REVIEW: Tricky Towers [PC,PS4]

Tricky Towers, from the excellently named WeirdBeard Games, combines the tetronimo-based gameplay of Tetris with a physics engine and an array of diabolical twists. My hand is almost too sore from playing the game to write these words.

Ostensibly about competing magicians trying to create the most impressive constructions, Tricky Towers features a cutesy, cartoonish art style with a sound scheme to match. Sparkly, tinkly noises abound and escaping out of menus sounds like one of the tiny magicians has broken wind.

Singleplayer is split into two modes, a series of trials and an endless survival mode. The trials are all handcrafted challenges, where blocks must be stacked to a certain height within a time limit, stacked to fit under a certain height or a given number of blocks stacked with no more than three falling off. The more you complete, the harder the challenges become.

The endless mode is similar to one of the trials, in that you can have no more than three tumbles but the blocks will keep falling from the sky forever. There’s a leaderboard attached to this mode, so you can measure yourself against the rest of the world, or just your friends list. Yours truly was ranked eighth, but then there was only WeirdBeard and a few other outsiders on the board at the time.

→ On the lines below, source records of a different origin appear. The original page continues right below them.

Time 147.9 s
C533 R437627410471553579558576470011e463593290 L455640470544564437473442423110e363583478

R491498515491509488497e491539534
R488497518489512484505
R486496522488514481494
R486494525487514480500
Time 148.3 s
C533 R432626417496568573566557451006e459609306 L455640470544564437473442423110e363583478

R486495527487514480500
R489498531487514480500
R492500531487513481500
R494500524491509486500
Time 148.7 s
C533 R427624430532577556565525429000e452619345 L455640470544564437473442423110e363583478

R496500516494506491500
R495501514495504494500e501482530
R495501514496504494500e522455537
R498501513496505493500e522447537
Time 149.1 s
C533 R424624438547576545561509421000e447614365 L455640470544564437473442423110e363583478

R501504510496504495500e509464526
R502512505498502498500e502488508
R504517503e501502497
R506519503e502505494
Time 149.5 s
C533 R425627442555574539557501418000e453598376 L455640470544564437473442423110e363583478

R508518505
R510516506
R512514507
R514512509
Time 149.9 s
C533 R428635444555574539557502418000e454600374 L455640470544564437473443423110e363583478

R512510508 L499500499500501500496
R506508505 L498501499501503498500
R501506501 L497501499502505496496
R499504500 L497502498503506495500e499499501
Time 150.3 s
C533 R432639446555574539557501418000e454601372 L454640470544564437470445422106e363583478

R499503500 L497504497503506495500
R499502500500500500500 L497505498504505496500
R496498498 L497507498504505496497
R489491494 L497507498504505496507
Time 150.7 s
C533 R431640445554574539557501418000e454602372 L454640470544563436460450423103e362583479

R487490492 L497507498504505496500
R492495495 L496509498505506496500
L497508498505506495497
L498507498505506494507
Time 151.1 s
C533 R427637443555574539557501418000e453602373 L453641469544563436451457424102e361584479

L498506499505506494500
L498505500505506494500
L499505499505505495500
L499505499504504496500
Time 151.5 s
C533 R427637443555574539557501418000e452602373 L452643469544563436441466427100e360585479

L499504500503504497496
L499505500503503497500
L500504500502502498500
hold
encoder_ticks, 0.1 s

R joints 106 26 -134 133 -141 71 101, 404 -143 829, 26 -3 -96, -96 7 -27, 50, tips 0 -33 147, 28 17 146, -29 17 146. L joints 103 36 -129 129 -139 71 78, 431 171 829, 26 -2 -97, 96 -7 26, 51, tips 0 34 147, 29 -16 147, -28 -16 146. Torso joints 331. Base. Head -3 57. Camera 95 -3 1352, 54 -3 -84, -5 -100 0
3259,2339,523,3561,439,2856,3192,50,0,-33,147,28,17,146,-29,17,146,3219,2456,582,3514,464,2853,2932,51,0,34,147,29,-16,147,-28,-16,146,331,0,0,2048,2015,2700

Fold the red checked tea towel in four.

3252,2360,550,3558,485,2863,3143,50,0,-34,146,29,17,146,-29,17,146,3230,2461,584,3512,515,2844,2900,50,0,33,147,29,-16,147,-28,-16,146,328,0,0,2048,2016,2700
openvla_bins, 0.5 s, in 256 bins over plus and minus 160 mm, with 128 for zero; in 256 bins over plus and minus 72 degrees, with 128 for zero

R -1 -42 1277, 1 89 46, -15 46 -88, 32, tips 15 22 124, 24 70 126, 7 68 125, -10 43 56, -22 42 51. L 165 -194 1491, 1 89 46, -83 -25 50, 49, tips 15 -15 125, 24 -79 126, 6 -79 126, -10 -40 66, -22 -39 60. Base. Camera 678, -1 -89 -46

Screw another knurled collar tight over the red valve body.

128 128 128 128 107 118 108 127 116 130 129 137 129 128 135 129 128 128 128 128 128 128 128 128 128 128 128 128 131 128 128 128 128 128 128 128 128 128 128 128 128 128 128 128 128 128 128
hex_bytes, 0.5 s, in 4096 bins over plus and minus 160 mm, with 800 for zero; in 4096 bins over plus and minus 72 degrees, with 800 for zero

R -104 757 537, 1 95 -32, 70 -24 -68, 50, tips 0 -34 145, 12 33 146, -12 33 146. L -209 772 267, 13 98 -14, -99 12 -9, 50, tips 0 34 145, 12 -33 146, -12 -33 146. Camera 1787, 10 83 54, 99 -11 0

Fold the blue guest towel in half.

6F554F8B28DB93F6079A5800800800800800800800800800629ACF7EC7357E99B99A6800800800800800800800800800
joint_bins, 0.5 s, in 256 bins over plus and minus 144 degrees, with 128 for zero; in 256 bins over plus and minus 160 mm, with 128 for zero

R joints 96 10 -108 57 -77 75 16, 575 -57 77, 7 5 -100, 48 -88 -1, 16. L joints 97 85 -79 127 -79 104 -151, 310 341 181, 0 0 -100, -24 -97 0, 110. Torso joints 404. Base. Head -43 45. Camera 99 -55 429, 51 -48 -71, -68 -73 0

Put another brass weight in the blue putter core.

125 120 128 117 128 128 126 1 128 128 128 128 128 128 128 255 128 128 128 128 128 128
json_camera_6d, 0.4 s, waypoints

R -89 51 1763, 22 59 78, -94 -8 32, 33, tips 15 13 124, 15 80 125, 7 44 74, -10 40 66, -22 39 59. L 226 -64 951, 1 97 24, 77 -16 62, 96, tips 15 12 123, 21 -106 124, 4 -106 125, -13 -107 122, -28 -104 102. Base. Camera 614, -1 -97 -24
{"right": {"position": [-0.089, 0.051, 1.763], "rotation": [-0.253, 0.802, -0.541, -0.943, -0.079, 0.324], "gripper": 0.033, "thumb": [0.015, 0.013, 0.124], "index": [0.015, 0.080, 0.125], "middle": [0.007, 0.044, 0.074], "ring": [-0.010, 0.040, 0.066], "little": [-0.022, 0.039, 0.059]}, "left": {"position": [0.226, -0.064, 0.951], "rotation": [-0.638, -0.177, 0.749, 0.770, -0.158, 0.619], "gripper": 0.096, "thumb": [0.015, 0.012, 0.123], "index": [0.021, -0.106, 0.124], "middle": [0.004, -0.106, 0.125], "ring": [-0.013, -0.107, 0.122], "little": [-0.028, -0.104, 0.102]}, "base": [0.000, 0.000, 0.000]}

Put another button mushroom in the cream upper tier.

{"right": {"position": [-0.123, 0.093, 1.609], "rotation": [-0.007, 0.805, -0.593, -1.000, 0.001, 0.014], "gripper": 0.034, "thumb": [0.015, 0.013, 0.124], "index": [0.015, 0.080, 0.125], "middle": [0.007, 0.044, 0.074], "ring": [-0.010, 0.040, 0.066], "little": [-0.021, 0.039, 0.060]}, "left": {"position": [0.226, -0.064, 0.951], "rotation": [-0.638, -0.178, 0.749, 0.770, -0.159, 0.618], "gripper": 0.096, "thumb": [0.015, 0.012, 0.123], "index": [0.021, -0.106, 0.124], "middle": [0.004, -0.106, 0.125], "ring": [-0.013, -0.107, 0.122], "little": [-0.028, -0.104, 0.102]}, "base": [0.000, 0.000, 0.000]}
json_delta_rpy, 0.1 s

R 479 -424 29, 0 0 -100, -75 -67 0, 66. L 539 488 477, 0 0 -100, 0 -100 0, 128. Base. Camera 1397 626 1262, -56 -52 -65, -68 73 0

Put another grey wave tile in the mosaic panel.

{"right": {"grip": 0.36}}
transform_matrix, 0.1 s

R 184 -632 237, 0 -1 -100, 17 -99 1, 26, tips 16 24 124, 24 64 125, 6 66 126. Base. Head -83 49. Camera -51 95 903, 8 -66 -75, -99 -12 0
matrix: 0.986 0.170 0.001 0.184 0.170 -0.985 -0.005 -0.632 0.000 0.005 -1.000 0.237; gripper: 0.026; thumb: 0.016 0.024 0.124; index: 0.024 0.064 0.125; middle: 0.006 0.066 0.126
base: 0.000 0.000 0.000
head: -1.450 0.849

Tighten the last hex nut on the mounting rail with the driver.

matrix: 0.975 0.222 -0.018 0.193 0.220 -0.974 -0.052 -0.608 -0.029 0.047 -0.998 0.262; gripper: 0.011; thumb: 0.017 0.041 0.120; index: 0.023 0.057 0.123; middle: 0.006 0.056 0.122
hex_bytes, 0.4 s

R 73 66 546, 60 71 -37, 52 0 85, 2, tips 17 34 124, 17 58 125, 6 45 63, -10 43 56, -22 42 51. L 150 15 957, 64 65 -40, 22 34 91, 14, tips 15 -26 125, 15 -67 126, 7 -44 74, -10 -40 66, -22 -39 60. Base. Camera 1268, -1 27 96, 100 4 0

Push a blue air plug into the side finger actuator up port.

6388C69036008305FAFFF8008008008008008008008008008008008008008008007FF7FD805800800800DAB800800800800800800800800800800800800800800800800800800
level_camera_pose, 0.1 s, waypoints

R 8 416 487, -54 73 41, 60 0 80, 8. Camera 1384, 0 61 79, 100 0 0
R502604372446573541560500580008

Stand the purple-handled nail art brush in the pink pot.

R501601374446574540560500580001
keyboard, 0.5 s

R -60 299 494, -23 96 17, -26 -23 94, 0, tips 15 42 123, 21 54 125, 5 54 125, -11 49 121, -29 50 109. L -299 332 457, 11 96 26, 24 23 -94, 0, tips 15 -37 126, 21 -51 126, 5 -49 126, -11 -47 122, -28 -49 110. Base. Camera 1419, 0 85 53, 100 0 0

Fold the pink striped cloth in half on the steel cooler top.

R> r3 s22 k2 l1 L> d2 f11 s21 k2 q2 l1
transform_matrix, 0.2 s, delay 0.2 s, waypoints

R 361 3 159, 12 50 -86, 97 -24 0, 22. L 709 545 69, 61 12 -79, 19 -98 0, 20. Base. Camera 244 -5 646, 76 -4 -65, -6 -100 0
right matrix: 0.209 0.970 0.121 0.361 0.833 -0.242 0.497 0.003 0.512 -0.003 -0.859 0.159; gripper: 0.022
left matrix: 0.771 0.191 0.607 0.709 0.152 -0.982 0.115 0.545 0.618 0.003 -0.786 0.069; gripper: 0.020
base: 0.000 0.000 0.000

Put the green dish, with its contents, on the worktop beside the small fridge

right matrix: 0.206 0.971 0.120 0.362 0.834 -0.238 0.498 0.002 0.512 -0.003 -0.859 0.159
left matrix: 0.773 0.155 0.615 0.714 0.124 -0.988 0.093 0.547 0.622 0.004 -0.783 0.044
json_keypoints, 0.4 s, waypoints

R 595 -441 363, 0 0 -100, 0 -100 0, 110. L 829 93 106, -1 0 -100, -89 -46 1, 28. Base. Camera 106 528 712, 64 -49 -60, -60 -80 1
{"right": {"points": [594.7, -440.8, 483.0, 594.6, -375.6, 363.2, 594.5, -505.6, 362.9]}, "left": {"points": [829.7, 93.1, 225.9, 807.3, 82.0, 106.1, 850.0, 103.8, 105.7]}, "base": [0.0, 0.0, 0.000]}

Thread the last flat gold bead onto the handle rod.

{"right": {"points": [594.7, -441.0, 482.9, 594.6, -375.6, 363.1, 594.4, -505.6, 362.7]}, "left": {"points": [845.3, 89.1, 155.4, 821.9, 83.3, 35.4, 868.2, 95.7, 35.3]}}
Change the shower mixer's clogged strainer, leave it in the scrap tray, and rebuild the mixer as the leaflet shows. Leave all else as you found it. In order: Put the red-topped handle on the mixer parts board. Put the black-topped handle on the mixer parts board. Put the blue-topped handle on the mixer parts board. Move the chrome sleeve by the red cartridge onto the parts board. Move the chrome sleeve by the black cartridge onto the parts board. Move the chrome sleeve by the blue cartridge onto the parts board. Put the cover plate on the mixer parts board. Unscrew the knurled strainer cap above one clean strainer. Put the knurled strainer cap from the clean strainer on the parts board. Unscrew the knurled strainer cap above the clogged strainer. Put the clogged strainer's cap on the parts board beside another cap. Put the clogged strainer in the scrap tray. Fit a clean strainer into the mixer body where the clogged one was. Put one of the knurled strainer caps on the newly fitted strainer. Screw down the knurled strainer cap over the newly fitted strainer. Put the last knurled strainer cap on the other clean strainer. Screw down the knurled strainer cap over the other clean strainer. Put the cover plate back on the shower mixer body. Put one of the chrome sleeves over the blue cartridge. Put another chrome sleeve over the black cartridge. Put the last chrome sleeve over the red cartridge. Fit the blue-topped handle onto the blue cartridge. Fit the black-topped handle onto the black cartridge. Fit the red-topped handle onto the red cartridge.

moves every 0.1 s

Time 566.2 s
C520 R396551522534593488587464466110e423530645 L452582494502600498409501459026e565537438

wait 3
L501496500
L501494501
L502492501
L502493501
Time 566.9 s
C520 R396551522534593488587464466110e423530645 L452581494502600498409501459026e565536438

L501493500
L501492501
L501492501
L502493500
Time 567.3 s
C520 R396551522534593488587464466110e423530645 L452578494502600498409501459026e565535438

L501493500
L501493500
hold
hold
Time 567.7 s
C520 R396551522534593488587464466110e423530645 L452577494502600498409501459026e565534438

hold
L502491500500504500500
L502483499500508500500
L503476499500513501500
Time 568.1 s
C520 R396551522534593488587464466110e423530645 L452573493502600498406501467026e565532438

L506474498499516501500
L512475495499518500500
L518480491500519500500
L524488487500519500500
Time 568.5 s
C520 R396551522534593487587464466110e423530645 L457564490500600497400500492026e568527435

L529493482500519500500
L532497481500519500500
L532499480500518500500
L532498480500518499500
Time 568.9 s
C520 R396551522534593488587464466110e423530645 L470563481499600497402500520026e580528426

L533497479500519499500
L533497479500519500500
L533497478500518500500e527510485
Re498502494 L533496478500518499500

While playing singleplayer there’s a selection of spells you can cast at various stages. Tangling vines can hold some blocks together, a magical outcropping provides a stable building spot where once there was thin air. One spell makes the next block immovable after landing on the tower, providing a stable spot to build further or pinning the structure for additional stability.

It’s in multiplayer these spells really come into their own, with the helpful spells supplemented with less than helpful spells to inflict on your opponents. Try tethering a balloon to another mage’s block, making it much slower to drop. Create a floaty bubble around their last placed block causing it to begin floating away, potentially knocking others loose on the way.

Multiplayer can be played by up to four people, locally or over the internet. The modes on offer are the same as those in the trials, just competitive in nature. The puzzle equivalents, where you must stack X bricks under a cutoff point, turn instead into who can stack the most below the line. Reaching a certain height is a race, first to the top wins. And the survival mode knocks magicians out when they run out of lives.

Most of the difficulty in the game comes from the addition of physics to the standard Tetris-like gameplay. On easier difficulties you can balance the standard straight line block on its end with no drama. Two? Maybe, if the wind isn’t blowing. Higher difficulties can whip the wind up much faster, toppling a single line block or even an L-shape. A modifier can make blocks icy and, consequently, slippery. A slightly angled build will have those sliding off the edges.

Another modifier locks the orientation of the block, which is tricky enough when playing standard tetronimo-based games. Some blocks just aren’t designed to balance in their default orientation, so they fall over and provided slanted surfaces to make the building process even more fraught. Better hope for an immovable block spell to create a new, level surface!

As if balancing these blocks wasn’t hard enough the game will also throw supersized versions down. Try balancing a triple large L-shape on the highest point of your tower. In a raging gale. On your last life.

Tricky Towers can be devilishly difficult. Half the time it feels like the game has beaten you and half the time you admit it’s really your own fault that everything went wrong. You’re useless at this game, useless!

That’s probably just me, the less-than-stellar player of tetronimo games. You are probably a lot better at this sort of thing and should probably give Tricky Towers a try. It’s an enjoyably different, modern take on an old stalwart of gaming.

Tricky Towers is available now on PC and Playstation 4.